In another small retrospective study, an interesting combination of techniques was reported. In 28 patients (29 legs) with isolated AASV incompetence and varicose tributaries, phlebectomies of all varicosities were performed under local tumescent anesthesia, which was followed by foam sclerotherapy of the refluxing AASV using polidocanol foam (1%, 2%, or 3%) that was injected 5 to 8 cm from the SFJ.23 The authors mainly focused on the immediate follow-up, in view of potential thrombotic complications. At 1 week, DUS showed occlusion of the AASV and no deep vein thrombosis. In one case, there was a mild inflammatory reaction and, in another case, there was a more pronounced inflammatory reaction at the site of AASV treatment. Unfortunately, further follow-up was not well documented.
Finally, the nonthermal, nontumescent techniques (mechanochemical ablation, cyanoacrylate glue) have not yet been studied in isolated AASV incompetence, but the promising results of these techniques in GSV and SSV incompetence could probably also be achieved in isolated AASV incompetence.
Role of the AASV in recurrent varicose veins after surgery and endovenous ablation: the eternal culprit?
After previous surgical or endovenous treatment of the GSV, recurrent varicose veins often originate from the groin, with recurrent or persisting reflux of the SFJ, new refluxing tributaries, and/or neovascularization.24 One of the most “popular” pathways of recurrence, causing varicose veins at the thigh level, is an incompetence of the SFJ with reflux of the AASV.

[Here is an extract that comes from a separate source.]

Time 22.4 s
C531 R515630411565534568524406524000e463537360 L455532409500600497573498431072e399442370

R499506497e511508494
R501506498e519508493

Garner et al25 evaluated a series of patients with recurrent varicose veins by means of DUS and found 141 groin recurrences, where a refluxing AASV was involved in 61 (43%) of these recurrences. They concluded that the AASV should be routinely looked at during preoperative DUS scanning and they advocated more thorough surgery at the SFJ, including dissecting/dividing the AASV beyond the side branches or stripping of the AASV, if identified during operation.
Nowadays, the situation is not that different after EVTA of the GSV. Several studies have reported new incompetence of the AASV to be responsible for recurrence of varicose veins in 8% to 35% of cases.26-28 This is probably related to persisting incompetence of the SFJ after EVTA in certain cases, although the pathophysiology is not completely clear. Future studies will be needed, including prospective DUS follow-up, to unravel this issue further. Whether EVTA at the very SFJ (sometimes called laser or RFA crossectomy) or preventive ablation of a nonrefluxing AASV would reduce the number of recurrences from the groin and in particular involvement of the AASV in such recurrences remains unclear. Nevertheless, it can be concluded that the AASV remains an important culprit, so, nihil novi sub sole – nothing new under the sun.